FIG. 1 is a top view of a substrate showing a wiring structure according to an embodiment of the present invention.

FIG. 2 is a substrate top view showing a wiring structure according to another embodiment of the present invention.

FIG. 3 is a substrate top view showing an example of a conventional wiring structure.

FIG. 4 is a cross-sectional view of the substrate taken along the line X-X ′ of FIG.

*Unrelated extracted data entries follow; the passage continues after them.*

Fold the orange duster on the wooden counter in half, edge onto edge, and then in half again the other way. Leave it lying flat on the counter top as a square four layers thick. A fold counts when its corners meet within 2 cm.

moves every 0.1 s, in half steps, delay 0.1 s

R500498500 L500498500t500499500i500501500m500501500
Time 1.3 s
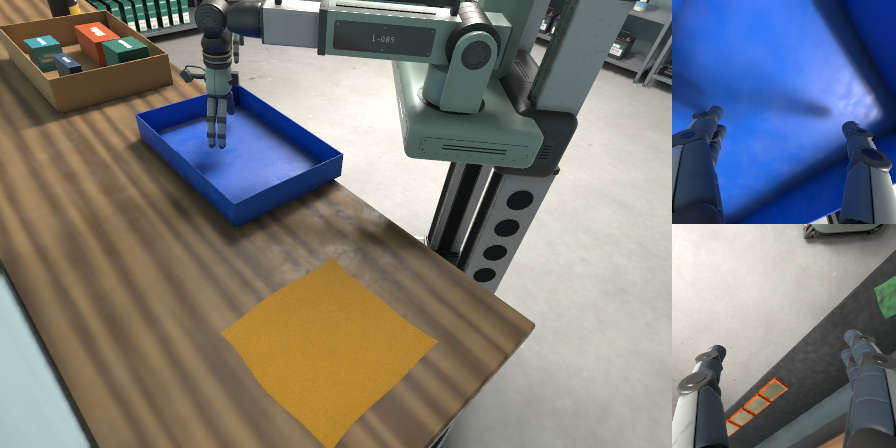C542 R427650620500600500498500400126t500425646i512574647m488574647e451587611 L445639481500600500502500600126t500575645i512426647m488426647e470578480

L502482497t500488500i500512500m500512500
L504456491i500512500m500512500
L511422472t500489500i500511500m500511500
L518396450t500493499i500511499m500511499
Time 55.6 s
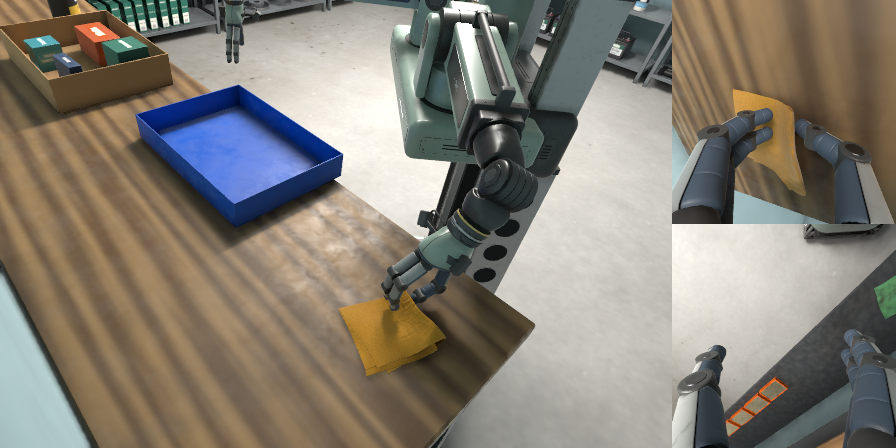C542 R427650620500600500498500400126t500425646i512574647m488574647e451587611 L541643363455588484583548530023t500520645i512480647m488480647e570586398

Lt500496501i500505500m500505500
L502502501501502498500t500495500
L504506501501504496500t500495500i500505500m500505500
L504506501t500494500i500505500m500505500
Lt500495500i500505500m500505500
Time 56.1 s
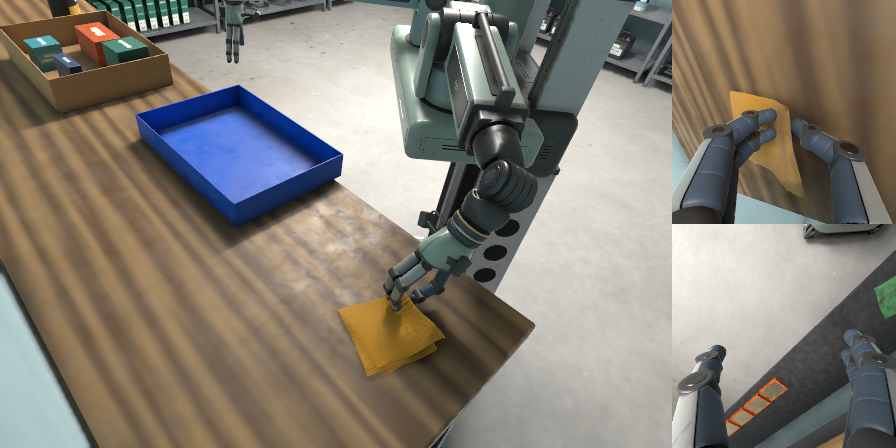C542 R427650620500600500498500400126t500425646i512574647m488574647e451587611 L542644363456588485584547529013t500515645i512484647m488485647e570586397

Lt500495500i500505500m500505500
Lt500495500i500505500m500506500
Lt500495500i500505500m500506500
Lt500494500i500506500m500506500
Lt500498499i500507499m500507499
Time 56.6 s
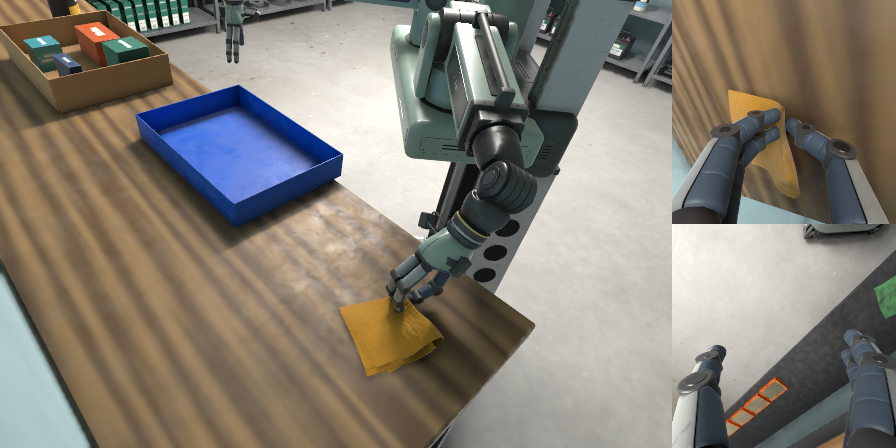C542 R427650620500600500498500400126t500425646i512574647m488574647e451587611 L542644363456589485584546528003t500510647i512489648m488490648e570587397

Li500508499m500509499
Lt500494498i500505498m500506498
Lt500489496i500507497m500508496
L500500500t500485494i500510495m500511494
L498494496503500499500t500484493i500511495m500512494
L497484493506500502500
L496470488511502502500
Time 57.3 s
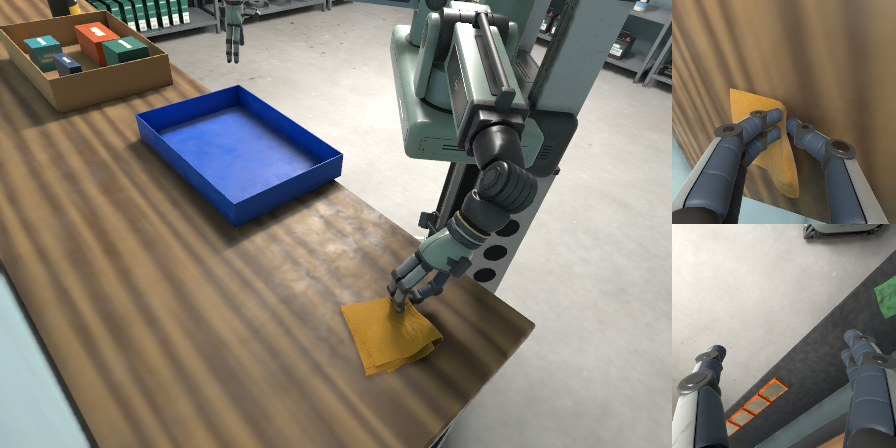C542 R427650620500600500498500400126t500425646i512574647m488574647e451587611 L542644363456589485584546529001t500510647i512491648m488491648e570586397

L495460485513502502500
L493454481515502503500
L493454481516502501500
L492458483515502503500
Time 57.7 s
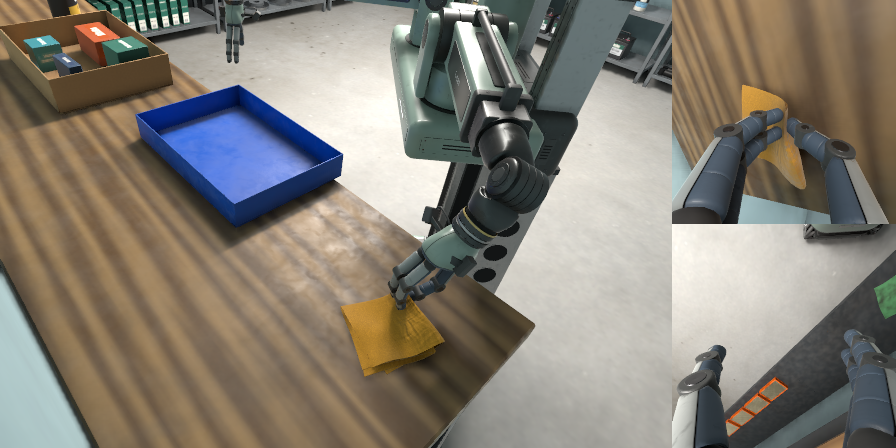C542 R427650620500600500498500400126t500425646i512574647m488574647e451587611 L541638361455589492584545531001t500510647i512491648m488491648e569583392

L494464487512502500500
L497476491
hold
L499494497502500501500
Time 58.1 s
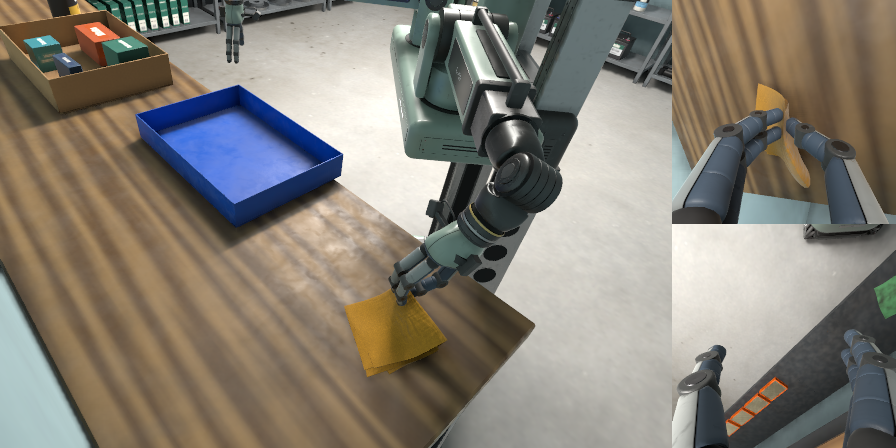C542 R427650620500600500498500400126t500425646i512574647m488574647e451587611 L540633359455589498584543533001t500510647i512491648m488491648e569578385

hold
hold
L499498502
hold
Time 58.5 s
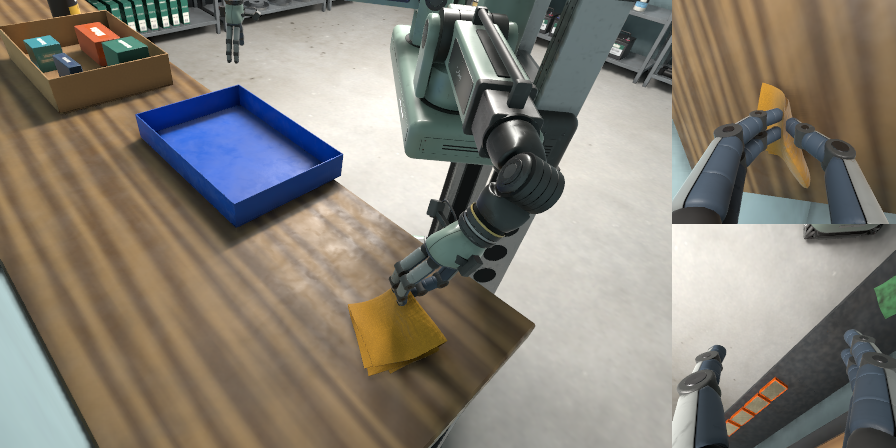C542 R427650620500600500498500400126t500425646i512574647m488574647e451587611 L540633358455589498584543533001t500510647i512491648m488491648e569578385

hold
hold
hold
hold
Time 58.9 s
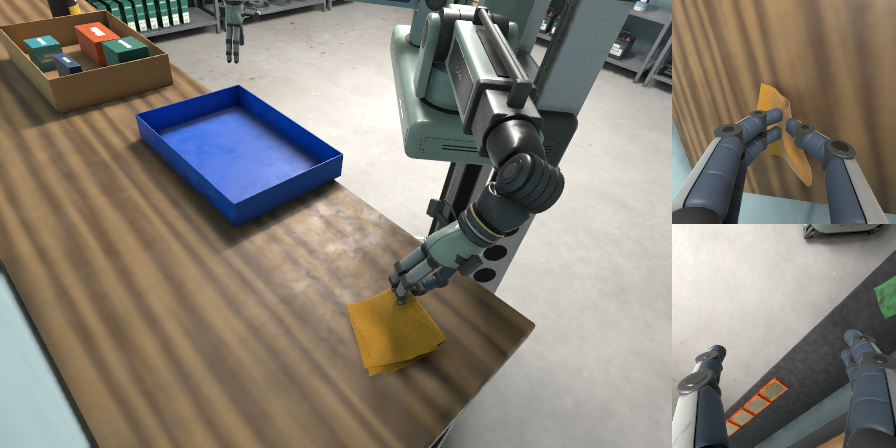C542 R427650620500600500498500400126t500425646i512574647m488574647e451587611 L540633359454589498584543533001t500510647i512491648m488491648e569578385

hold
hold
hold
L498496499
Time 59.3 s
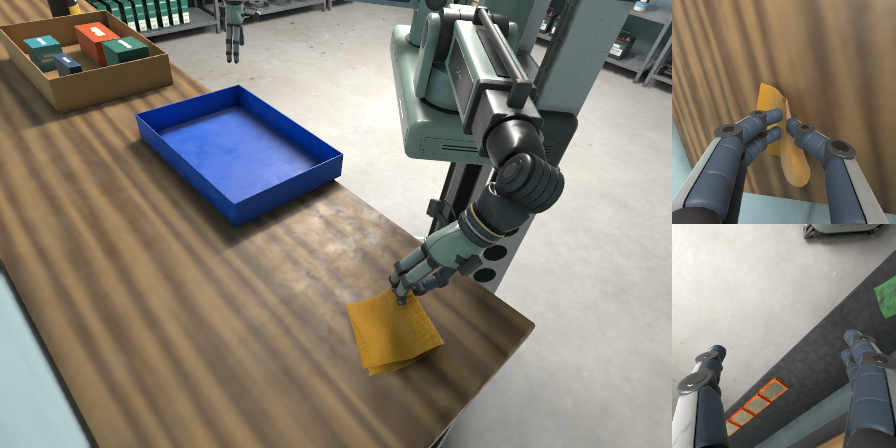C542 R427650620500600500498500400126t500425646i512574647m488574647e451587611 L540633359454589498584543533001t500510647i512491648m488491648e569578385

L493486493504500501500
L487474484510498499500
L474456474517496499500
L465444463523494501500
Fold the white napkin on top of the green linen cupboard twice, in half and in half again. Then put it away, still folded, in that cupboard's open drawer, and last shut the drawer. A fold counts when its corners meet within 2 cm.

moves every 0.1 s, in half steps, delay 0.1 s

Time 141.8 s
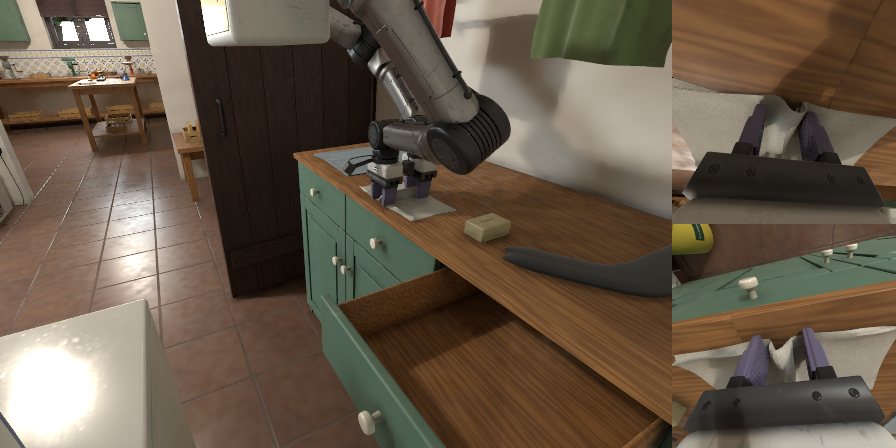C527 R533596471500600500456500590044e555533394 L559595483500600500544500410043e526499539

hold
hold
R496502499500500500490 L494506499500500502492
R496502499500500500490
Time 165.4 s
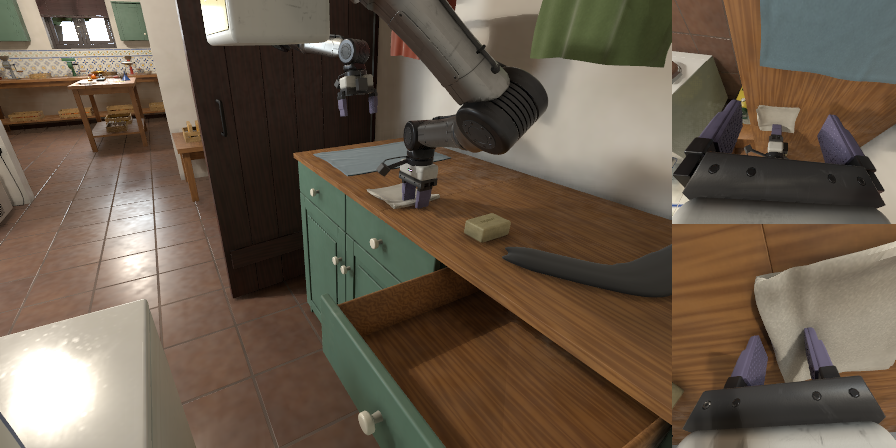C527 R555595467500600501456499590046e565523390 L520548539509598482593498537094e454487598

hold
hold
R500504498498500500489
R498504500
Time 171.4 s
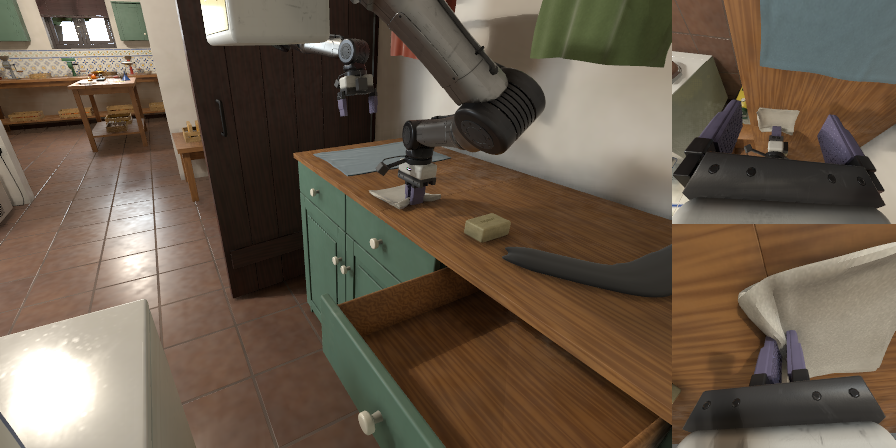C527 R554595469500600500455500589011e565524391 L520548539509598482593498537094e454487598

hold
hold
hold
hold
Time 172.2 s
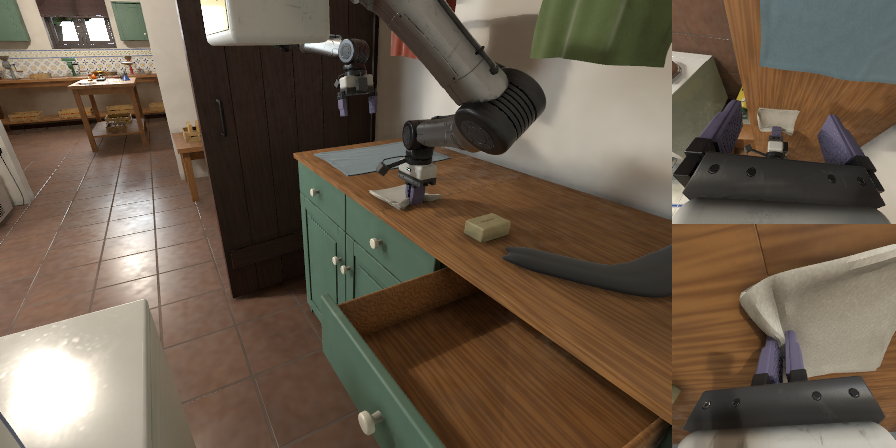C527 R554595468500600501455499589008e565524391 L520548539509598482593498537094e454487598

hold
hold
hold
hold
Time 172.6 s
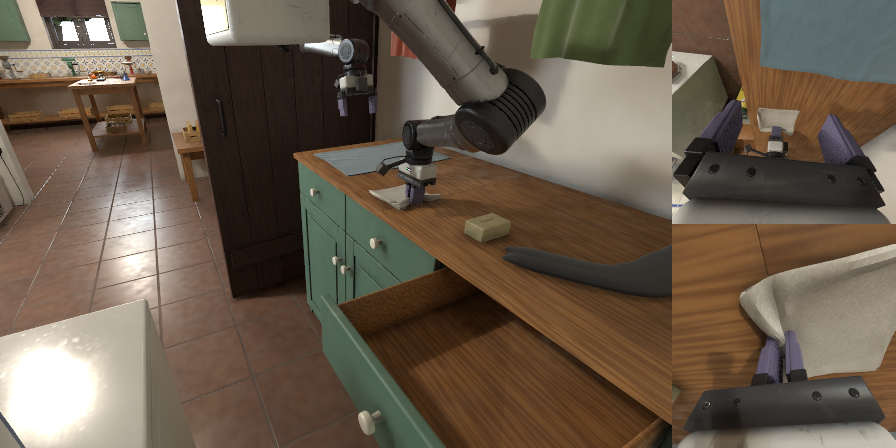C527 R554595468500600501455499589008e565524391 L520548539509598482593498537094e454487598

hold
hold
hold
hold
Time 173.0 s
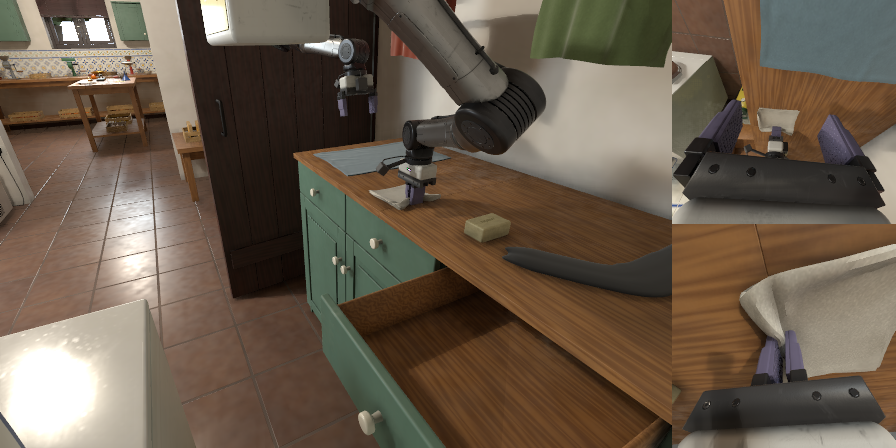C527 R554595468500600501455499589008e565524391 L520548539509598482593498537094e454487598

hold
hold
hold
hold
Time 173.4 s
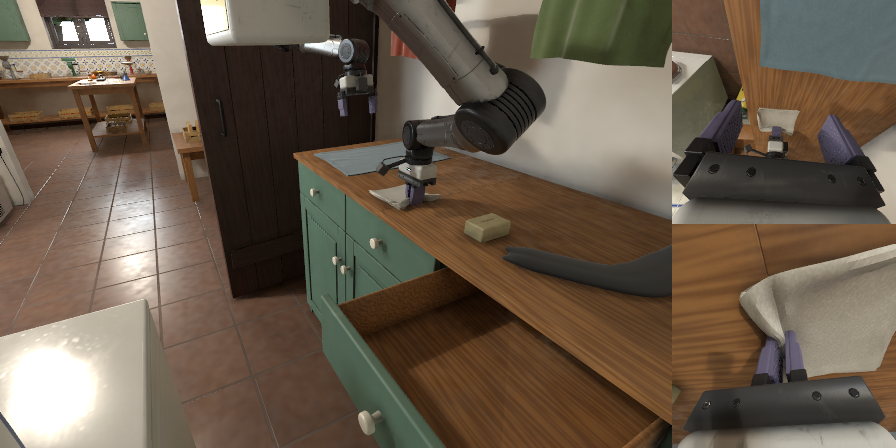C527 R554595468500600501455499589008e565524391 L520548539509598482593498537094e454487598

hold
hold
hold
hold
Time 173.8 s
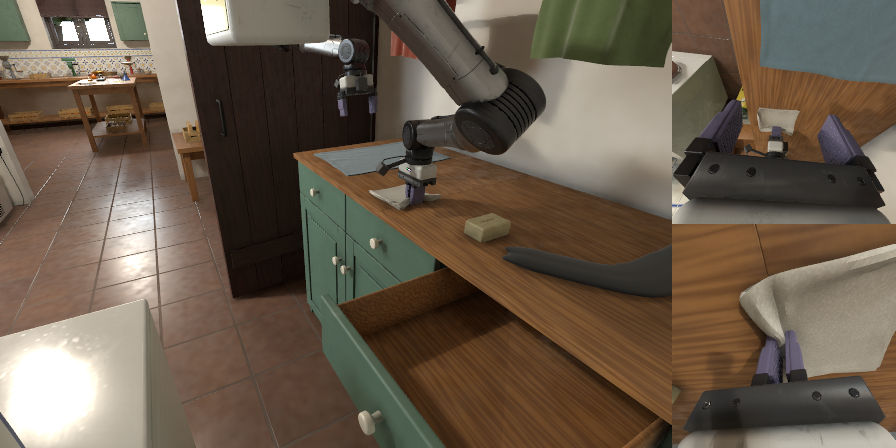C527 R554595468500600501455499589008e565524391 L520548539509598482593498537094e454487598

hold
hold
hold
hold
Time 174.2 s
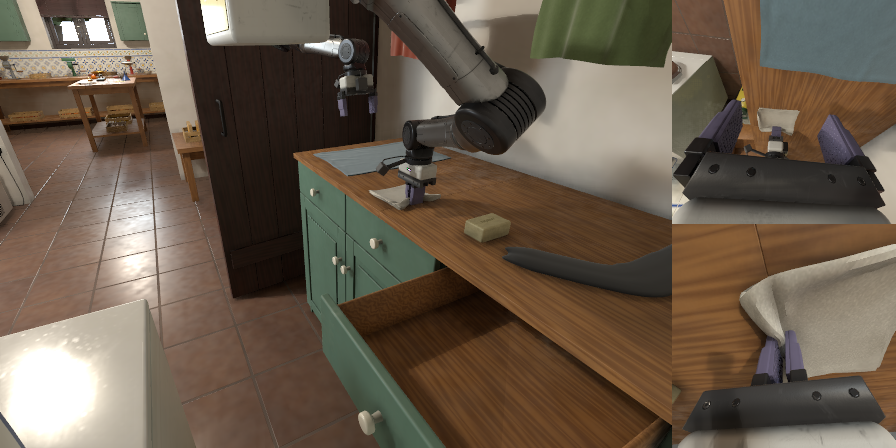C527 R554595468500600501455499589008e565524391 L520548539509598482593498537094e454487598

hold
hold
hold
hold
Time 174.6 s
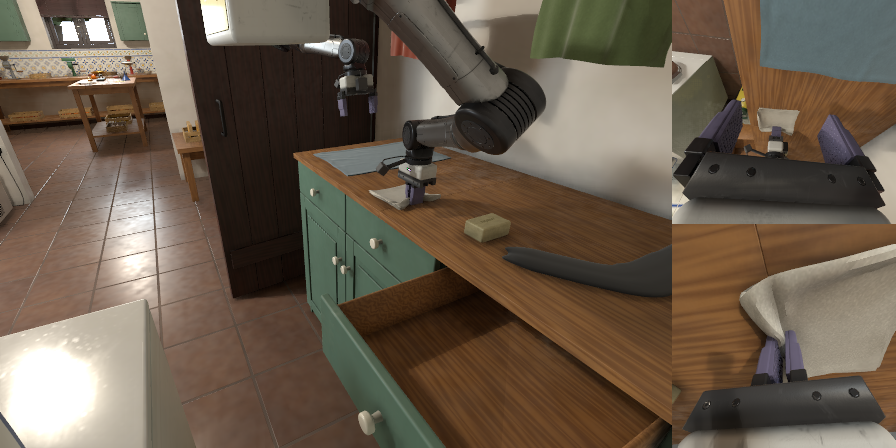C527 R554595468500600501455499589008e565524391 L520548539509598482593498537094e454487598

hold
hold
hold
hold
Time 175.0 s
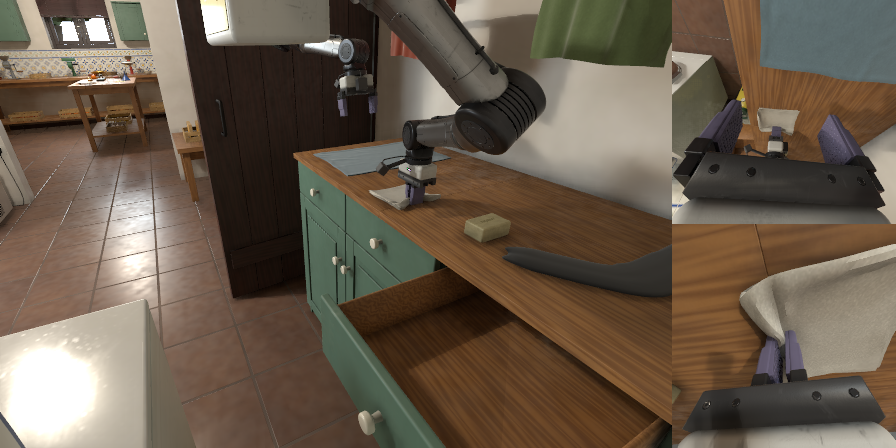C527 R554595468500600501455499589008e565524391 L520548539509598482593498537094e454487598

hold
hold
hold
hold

FIG. 5 is a graph showing a relationship between a target EM resistance and a required interlayer connection area.

[Explanation of symbols]

24A, 24B, 34A, 34B: lower wiring layer, 28
A, 28B, 38A, 38B: upper wiring layer, 28a, 2
8b, 38a, 38b: interlayer connecting portions.

Claims (1)

[Claims] 1. A one or a plurality of first interlayer connecting portions through which a predetermined current flows from a lower wiring layer to an upper wiring layer, and the predetermined current flowing from the upper wiring layer to the lower wiring layer or a magnitude equal to this current. In an integrated circuit device having one or a plurality of second interlayer connecting parts through which a current flows, based on a total area of the second interlayer connecting parts rather than a current density based on a total area of the first interlayer connecting parts. An integrated circuit device having a small current density.